A bomb is dropped from a plane flying at constant horizontal velocity at an altitude of 600m. Where is the bomb after 2 sec? 5 sec? 10 sec? what are the velocities said period?
h(t) = ho - 0.5g.t^2
h(2) = 600 - 4.9*2^2 = 580.4 m. Above gnd.
V(2) = Vo + g*t = 0 + 9.8*2 = 19.6 m/s.
h(5) = 600 - 4.9*5^2 = 477.5 m. Above gnd.
V(5) = 0 + 9.8*5 = 49 m/s.
h(10) = 600 - 4.9*100 = 110 m. Above gnd.

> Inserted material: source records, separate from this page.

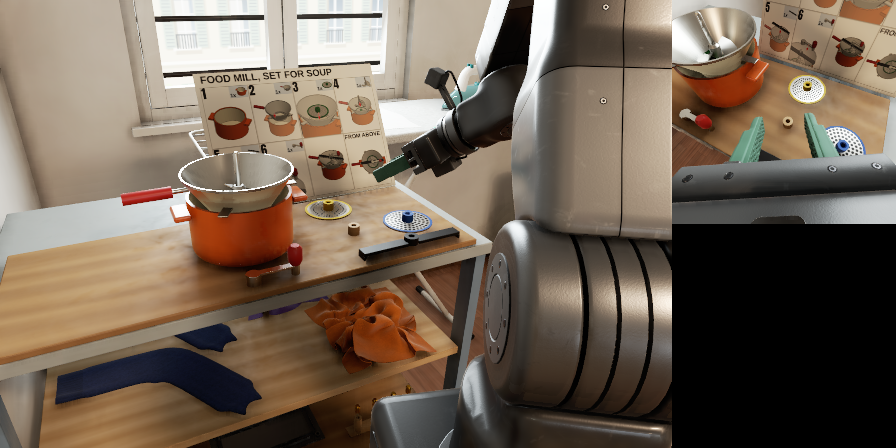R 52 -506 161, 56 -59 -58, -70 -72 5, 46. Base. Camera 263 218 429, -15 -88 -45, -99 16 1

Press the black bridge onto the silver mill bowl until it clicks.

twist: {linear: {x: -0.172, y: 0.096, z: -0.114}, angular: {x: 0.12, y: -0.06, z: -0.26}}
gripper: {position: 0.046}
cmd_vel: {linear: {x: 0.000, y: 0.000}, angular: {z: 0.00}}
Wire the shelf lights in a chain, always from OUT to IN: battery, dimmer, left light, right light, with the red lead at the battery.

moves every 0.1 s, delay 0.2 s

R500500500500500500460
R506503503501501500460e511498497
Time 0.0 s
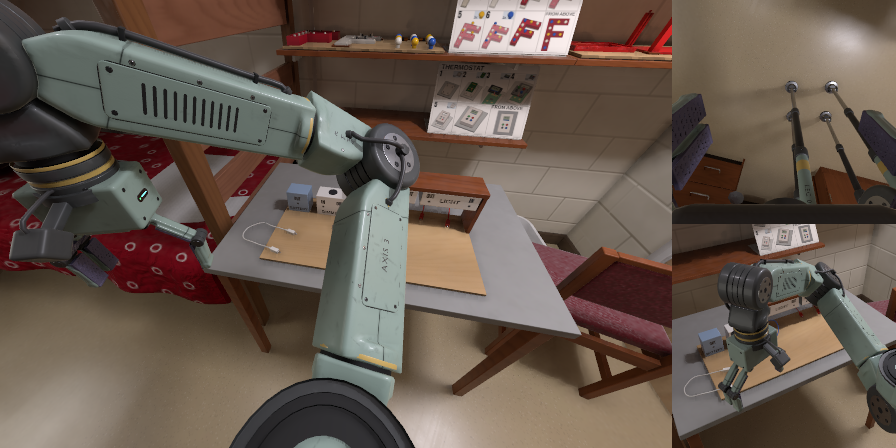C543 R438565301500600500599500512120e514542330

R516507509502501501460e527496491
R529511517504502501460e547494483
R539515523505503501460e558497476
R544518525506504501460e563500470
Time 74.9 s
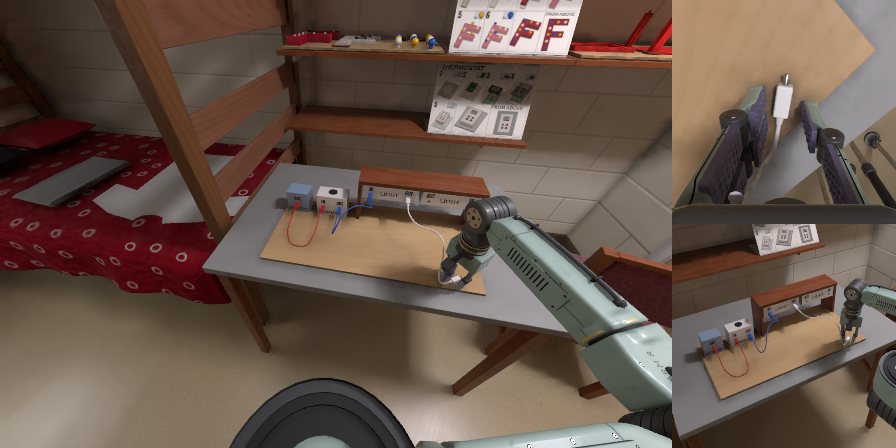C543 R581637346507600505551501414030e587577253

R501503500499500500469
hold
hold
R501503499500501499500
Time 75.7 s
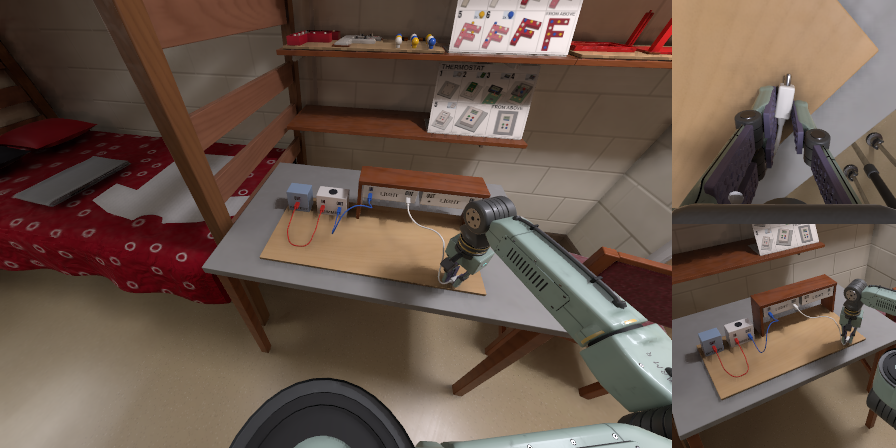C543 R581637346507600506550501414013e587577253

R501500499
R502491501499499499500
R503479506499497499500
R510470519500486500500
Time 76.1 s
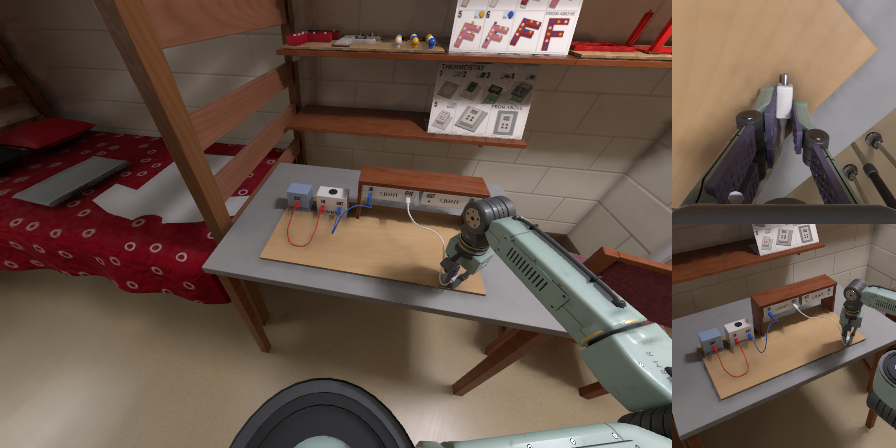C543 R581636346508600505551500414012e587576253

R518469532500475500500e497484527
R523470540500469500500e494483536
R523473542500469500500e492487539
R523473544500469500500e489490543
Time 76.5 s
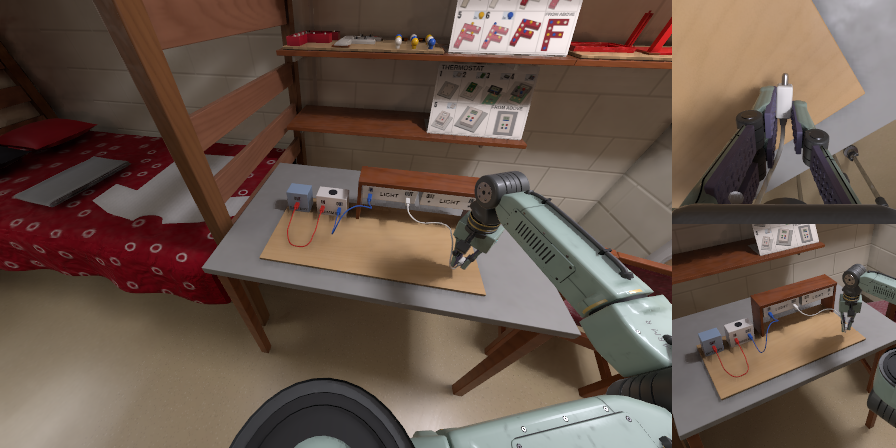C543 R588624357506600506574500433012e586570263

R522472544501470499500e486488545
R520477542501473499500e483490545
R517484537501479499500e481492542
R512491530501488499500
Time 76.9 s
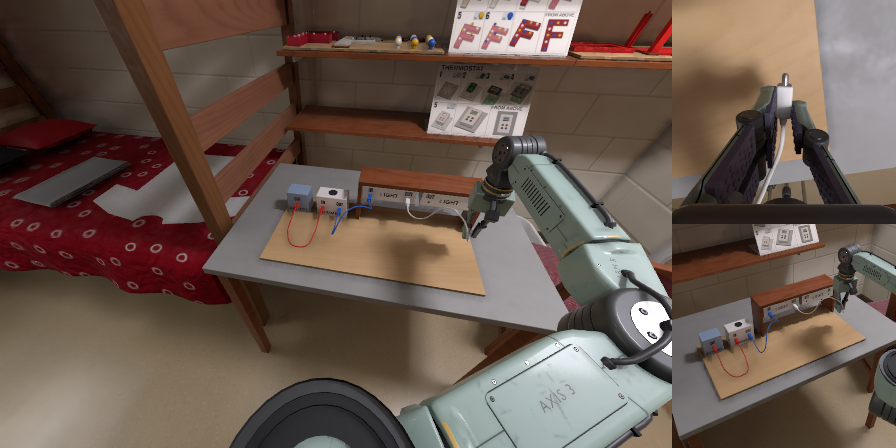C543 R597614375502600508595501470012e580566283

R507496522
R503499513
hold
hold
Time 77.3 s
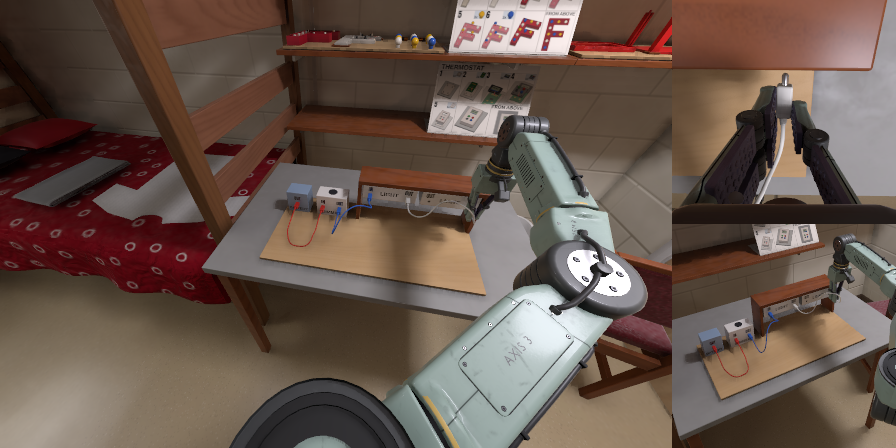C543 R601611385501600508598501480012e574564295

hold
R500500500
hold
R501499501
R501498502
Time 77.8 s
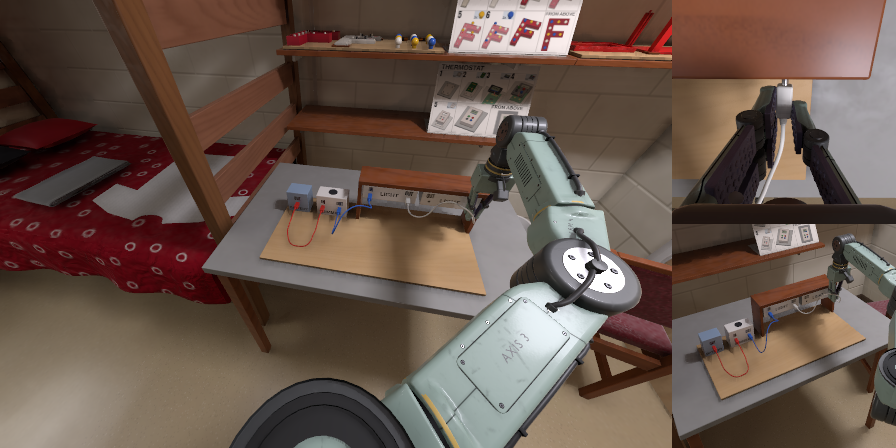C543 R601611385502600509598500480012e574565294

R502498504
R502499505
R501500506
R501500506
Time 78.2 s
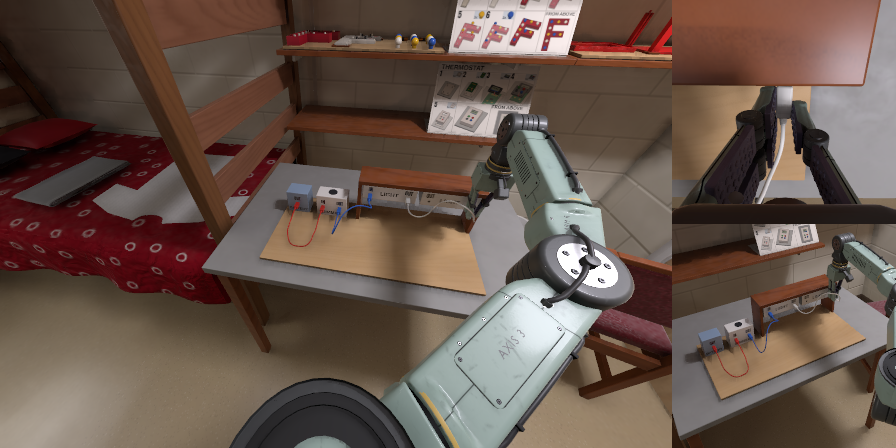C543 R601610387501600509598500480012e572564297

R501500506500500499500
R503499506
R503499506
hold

V(10) = 0 + 9.8*10 = 98 m/s.
To determine the position and velocity of the bomb at various time intervals, we can use the equations of motion. Assuming air resistance is negligible, the horizontal velocity remains constant, while the vertical position and velocity are affected by gravity.
Given:
Initial altitude (h) = 600 m
Time intervals: t1 = 2 sec, t2 = 5 sec, t3 = 10 sec
Horizontal velocity (v) = constant
1. Position after 2 seconds:
Using the formula for vertical position:
h = h0 + v0t + (1/2)gt^2
Since the initial vertical velocity (v0) is 0 m/s (dropped vertically), the equation simplifies to:
h = h0 + (1/2)gt^2
Substituting the values:
h = 600 + (1/2)(9.8)(2)^2
h = 600 + 19.6
h = 619.6 m
Therefore, after 2 seconds, the bomb is at an altitude of 619.6 meters.

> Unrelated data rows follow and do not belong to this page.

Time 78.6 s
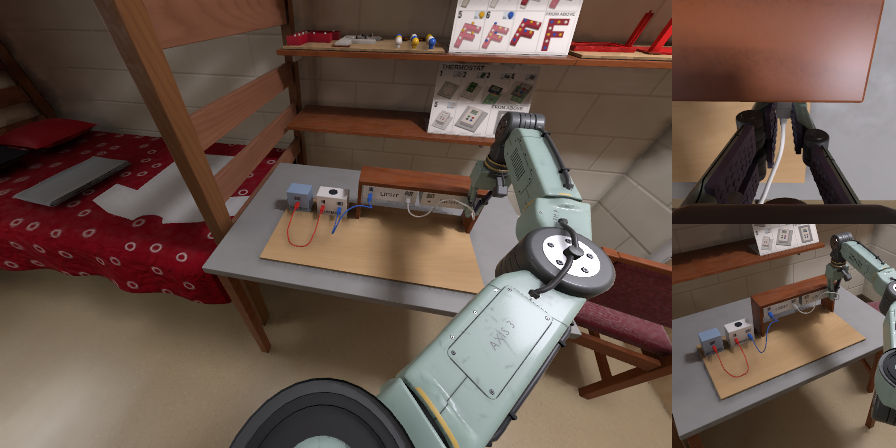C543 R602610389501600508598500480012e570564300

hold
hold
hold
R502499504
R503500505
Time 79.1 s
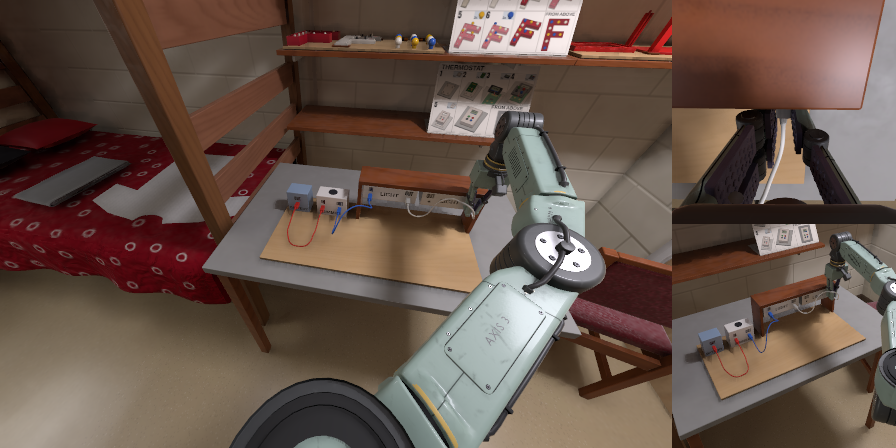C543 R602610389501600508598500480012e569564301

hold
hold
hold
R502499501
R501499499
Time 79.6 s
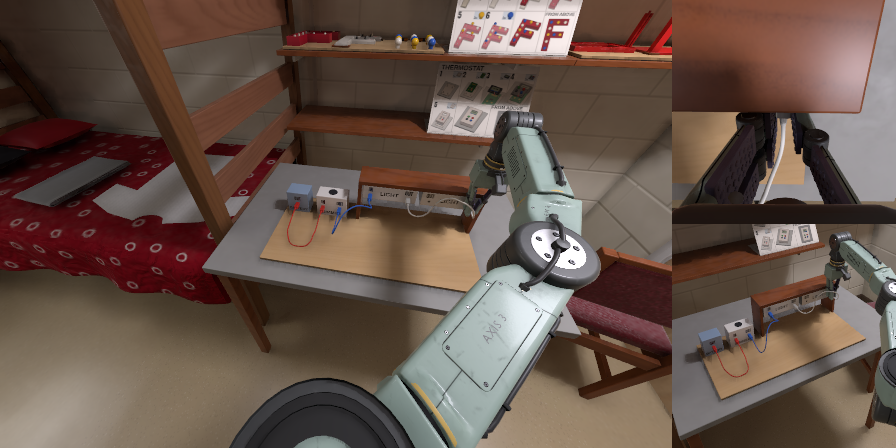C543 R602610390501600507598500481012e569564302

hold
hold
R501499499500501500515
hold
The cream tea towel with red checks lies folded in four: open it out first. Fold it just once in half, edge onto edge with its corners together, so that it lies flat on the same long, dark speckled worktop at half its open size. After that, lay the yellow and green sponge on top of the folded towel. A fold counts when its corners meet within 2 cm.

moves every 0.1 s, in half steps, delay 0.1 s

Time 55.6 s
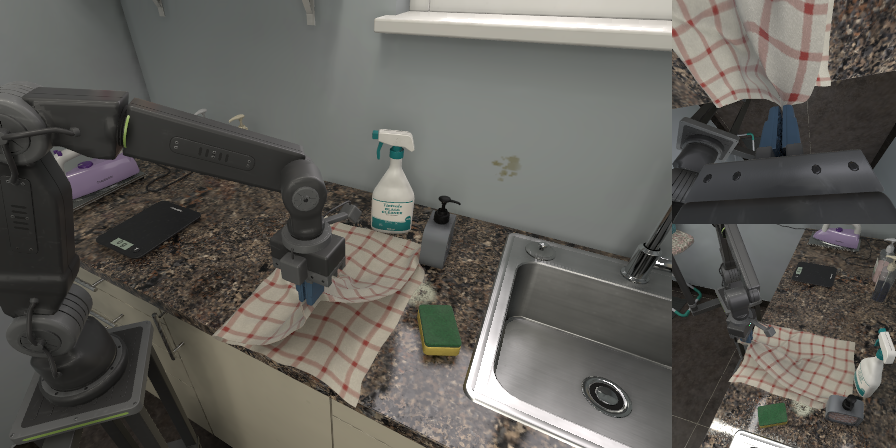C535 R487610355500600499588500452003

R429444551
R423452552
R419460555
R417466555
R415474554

2. Position after 5 seconds:
Using the same formula:
h = h0 + (1/2)gt^2
Substituting the values:
h = 600 + (1/2)(9.8)(5)^2
h = 600 + 122.5
h = 722.5 m
After 5 seconds, the bomb is at an altitude of 722.5 meters.
3. Position after 10 seconds:
Using the formula:
h = h0 + (1/2)gt^2
Substituting the values:
h = 600 + (1/2)(9.8)(10)^2
h = 600 + 490
h = 1090 m
After 10 seconds, the bomb is at an altitude of 1090 meters.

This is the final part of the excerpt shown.